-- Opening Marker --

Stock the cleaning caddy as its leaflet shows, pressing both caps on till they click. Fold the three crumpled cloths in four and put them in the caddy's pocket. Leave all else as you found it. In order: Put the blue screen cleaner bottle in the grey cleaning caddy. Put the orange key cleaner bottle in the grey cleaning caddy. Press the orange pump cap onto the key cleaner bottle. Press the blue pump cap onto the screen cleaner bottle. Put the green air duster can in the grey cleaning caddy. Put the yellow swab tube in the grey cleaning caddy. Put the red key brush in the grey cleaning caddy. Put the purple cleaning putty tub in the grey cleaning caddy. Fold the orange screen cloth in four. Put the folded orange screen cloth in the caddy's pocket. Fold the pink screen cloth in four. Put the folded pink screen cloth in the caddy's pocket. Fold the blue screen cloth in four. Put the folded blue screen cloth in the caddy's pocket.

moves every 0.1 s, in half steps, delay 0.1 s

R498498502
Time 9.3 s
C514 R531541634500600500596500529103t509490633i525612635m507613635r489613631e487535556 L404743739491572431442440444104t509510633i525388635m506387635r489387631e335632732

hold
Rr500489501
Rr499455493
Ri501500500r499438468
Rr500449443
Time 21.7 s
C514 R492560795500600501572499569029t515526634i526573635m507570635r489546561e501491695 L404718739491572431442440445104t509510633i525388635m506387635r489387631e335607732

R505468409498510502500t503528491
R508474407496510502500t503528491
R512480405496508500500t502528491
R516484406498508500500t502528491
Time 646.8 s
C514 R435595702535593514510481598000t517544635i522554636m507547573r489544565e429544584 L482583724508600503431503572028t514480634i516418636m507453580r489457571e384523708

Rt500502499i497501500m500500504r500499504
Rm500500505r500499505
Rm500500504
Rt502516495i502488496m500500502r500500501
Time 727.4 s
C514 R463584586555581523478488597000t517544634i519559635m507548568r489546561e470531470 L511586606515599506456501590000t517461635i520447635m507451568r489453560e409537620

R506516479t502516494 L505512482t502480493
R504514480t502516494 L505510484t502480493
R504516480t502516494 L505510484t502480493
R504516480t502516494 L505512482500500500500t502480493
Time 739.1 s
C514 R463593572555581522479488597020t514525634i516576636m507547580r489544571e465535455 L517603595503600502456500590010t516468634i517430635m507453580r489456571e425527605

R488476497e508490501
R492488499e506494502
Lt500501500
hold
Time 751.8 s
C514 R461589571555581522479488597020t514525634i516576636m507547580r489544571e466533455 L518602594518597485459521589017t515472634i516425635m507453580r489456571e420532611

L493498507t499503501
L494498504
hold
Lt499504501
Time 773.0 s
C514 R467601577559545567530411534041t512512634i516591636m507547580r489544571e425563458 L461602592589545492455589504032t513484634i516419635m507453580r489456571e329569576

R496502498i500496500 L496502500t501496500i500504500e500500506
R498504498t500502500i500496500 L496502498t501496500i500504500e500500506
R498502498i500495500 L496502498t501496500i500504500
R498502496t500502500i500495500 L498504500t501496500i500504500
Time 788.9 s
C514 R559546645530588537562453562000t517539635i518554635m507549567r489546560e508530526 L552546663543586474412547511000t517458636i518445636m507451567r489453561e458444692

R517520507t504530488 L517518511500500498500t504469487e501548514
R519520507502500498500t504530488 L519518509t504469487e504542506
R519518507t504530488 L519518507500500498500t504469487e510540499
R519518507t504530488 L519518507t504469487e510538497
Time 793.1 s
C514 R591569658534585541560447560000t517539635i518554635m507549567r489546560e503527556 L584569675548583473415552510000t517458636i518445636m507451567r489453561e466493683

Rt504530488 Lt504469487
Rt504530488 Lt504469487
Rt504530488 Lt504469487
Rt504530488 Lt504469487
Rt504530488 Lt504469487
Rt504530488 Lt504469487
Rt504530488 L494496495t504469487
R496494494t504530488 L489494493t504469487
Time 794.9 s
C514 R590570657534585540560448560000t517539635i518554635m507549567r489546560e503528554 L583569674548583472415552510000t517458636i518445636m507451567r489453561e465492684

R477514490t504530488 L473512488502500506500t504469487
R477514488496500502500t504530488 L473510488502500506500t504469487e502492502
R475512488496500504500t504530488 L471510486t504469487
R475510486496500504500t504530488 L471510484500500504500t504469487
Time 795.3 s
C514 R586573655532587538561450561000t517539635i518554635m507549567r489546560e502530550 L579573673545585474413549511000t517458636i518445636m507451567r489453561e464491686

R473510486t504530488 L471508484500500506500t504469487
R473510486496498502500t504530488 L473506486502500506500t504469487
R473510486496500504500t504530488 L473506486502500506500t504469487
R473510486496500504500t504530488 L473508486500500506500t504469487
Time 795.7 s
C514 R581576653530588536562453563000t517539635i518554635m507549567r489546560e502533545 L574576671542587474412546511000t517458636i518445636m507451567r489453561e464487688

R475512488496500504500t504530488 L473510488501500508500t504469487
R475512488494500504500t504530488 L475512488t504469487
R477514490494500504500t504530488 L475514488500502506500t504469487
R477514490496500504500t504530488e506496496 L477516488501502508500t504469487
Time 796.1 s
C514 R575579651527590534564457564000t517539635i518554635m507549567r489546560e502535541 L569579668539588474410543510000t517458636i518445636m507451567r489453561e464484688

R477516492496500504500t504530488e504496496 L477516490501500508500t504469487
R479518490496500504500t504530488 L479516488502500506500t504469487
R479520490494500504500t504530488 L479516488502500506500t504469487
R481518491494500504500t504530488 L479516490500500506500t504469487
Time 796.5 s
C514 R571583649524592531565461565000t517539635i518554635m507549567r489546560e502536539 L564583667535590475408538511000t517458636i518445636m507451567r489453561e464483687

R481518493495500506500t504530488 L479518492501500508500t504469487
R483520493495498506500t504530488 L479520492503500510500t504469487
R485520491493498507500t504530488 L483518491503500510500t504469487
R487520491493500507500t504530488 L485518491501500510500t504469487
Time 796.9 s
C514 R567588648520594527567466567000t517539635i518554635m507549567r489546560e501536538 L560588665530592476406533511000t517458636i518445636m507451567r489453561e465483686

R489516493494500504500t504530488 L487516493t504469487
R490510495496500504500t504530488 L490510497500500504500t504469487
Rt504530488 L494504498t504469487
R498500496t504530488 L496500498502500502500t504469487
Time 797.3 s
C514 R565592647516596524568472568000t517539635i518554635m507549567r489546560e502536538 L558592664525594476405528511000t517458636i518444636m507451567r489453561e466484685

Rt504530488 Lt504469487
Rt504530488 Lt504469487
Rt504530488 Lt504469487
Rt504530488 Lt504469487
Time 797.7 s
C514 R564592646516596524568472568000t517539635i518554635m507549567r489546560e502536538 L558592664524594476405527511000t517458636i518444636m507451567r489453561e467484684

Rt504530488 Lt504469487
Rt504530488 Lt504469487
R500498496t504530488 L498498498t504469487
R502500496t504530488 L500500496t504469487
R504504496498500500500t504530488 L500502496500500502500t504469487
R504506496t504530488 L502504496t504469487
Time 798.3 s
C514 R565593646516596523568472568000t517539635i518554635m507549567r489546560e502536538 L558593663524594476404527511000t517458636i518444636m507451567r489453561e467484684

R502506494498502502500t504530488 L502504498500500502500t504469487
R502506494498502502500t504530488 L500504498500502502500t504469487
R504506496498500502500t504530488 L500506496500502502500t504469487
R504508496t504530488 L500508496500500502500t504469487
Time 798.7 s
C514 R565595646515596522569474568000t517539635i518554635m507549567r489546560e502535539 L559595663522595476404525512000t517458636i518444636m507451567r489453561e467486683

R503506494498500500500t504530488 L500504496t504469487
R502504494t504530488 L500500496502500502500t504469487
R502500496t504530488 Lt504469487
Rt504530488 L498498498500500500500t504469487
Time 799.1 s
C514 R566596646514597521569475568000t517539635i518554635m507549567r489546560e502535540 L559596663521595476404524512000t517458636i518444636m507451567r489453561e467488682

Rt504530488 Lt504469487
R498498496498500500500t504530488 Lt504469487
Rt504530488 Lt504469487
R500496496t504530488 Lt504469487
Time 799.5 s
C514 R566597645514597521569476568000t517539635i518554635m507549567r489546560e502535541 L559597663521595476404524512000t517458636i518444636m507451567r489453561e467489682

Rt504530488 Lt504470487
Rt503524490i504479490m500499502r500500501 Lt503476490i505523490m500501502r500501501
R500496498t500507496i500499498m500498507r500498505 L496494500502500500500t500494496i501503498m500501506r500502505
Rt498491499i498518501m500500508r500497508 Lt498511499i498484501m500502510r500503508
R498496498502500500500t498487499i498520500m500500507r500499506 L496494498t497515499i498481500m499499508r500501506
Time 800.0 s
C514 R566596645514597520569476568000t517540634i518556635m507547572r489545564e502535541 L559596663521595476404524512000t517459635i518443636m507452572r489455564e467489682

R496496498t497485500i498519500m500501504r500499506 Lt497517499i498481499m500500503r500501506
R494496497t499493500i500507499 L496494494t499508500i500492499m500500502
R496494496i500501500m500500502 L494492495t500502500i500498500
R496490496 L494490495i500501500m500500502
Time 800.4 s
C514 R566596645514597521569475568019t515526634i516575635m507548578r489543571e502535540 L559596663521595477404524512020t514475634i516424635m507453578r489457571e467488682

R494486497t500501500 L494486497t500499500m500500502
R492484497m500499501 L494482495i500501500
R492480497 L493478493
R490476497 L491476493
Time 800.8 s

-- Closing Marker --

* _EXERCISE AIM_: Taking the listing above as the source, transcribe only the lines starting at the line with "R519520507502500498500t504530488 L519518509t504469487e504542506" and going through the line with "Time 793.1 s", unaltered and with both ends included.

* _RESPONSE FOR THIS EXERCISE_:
R519520507502500498500t504530488 L519518509t504469487e504542506
R519518507t504530488 L519518507500500498500t504469487e510540499
R519518507t504530488 L519518507t504469487e510538497
Time 793.1 s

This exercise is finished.